De EPO tussen de EU en Kenia bevat bepalingen inzake de handel in goederen, douane en handelsfacilitering, technische handelsbelemmeringen, sanitaire en fytosanitaire maatregelen, landbouw en visserij, ontwikkelingssamenwerking, het vermijden en beslechten van geschillen, en een bijlage inzake handel en duurzame ontwikkeling. De overeenkomst bevat ook twee gezamenlijke verklaringen betreffende de toepasselijkheid van respectievelijk de bepalingen inzake handel en duurzame handel en de oorsprongsregels.
–de asymmetrische afschaffing van rechten: terwijl de EU vrije toegang tot haar markt verleent door rechten en quota (behalve voor wapens) af te schaffen, zal Kenia zijn markt geleidelijk openstellen, met overgangsperioden en de uitsluiting van gevoelige producten van liberalisering;
–de tijdelijke toepassing van de oorsprongsregels van de verordening inzake markttoegang (reeds van toepassing op Kenia) op de handel van beide Partijen totdat bij de inwerkingtreding van de overeenkomst en binnen vijf jaar na de tenuitvoerlegging van de EPO wordt onderhandeld over een nieuw protocol inzake oorsprongsregels. Dit nieuwe protocol inzake oorsprongsregels zal worden gebaseerd op de oorsprongsregels van de EPO tussen de EU en de OAG, zoals bepaald in de gezamenlijke verklaring over de oorsprongsregels;
–bepalingen die rekening houden met de ontwikkelingsbehoeften van Kenia, zoals speciale waarborgen voor de landbouw, maatregelen inzake voedselzekerheid en bescherming van opkomende industrieën;
–douanegerelateerde bepalingen die gericht zijn op het vergemakkelijken van de handel, het bevorderen van betere douanewetgeving en -procedures, het verlenen van steun aan de Keniaanse douane en het versterken van de samenwerking tussen de douane-instellingen;
–bepalingen inzake sanitaire en fytosanitaire maatregelen om de harmonisatie van intraregionale normen te bevorderen en de technische capaciteit van Kenia te vergroten;
–een hoofdstuk over economische en ontwikkelingssamenwerking met bepalingen ter versterking van het concurrentievermogen van de Keniaanse economie door het opbouwen van voorzieningscapaciteit en het ondersteunen van Kenia bij de vlotte uitvoering van de EPO. Het oorspronkelijke hoofdstuk van de OAG-EPO is grotendeels behouden, maar met de nodige aanpassingen. Er is een voor Kenia en de EU specifieke bijlage toegevoegd waarin de wijzigingen ten opzichte van de tekst van de regionale overeenkomst zijn opgenomen;
–een specifieke bijlage inzake handel en duurzame ontwikkeling die betrekking heeft op arbeid, gendergelijkheid en milieu- en klimaataangelegenheden, met bindende en afdwingbare toezeggingen (via een specifiek mechanisme voor geschillenbeslechting). De mogelijkheid om verplichtingen uit hoofde van de bijlage inzake handel en duurzame ontwikkeling tijdelijk op te schorten (d.w.z. het opleggen van “sancties”) is niet in de overeenkomst opgenomen. In de gezamenlijke verklaring inzake handel en duurzame ontwikkeling hebben de EU en Kenia zich er echter uitdrukkelijk toe verbonden de onderhandelingen over dit aspect voort te zetten in het kader van de rendez-vousclausule.

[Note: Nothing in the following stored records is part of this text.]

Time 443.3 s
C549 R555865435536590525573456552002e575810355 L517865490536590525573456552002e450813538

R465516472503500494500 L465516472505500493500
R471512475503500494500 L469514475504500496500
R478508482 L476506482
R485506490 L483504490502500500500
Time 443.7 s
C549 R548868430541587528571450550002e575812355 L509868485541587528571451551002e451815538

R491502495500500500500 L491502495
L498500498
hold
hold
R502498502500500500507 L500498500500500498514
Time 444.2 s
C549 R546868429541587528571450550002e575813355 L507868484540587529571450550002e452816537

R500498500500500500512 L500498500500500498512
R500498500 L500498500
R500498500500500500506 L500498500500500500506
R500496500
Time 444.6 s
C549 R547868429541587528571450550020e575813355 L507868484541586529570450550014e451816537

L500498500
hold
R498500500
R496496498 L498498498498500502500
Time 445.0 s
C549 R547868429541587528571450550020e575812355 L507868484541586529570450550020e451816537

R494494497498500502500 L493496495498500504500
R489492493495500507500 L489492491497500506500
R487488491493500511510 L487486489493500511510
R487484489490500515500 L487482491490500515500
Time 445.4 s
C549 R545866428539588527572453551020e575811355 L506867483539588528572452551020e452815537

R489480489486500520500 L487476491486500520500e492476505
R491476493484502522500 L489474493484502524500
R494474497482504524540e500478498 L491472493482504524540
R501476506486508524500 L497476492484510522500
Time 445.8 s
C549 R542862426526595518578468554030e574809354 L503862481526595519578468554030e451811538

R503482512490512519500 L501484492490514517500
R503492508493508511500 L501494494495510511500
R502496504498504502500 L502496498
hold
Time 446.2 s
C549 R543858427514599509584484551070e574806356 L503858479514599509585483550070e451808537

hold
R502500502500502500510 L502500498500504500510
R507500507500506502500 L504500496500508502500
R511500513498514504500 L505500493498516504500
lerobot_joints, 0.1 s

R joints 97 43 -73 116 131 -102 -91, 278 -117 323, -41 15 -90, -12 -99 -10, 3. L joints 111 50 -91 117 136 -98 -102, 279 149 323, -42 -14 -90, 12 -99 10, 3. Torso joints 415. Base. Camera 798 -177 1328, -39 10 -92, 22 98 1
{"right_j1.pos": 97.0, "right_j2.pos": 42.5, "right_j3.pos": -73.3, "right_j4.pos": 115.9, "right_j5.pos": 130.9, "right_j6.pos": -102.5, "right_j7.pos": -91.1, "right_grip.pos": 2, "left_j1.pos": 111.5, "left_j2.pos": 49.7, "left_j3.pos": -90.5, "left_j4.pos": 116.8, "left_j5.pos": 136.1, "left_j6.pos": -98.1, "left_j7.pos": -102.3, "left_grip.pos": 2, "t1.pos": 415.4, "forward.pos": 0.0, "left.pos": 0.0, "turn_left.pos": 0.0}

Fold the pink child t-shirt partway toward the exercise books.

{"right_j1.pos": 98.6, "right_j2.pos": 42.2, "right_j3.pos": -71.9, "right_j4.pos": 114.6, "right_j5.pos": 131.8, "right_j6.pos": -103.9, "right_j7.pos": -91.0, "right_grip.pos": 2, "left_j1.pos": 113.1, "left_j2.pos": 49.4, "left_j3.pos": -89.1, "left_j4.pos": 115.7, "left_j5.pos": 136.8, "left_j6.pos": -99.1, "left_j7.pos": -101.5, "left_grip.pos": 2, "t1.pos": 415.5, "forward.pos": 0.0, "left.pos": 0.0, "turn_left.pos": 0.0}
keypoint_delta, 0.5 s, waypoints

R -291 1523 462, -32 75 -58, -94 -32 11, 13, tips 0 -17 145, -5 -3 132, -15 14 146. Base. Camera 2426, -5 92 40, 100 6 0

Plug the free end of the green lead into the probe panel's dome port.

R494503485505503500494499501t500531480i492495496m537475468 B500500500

Deze overeenkomst wordt elke vijf jaar vanaf de datum van inwerkingtreding ervan geëvalueerd. De tekst van de EPO bevat een verbintenis om te onderhandelen over nieuwe gebieden die in de EPO moeten worden opgenomen (“rendez-vousclausule”), waaronder bepalingen over de handel in diensten en handelsgerelateerde regels inzake duurzame ontwikkeling, mededingingsbeleid, investeringen en ontwikkeling van de particuliere sector, intellectuele-eigendomsrechten en transparantie bij overheidsopdrachten. De resultaten van de onderhandelingen over deze gebieden zouden binnen vijf jaar na de inwerkingtreding van de overeenkomst worden toegevoegd.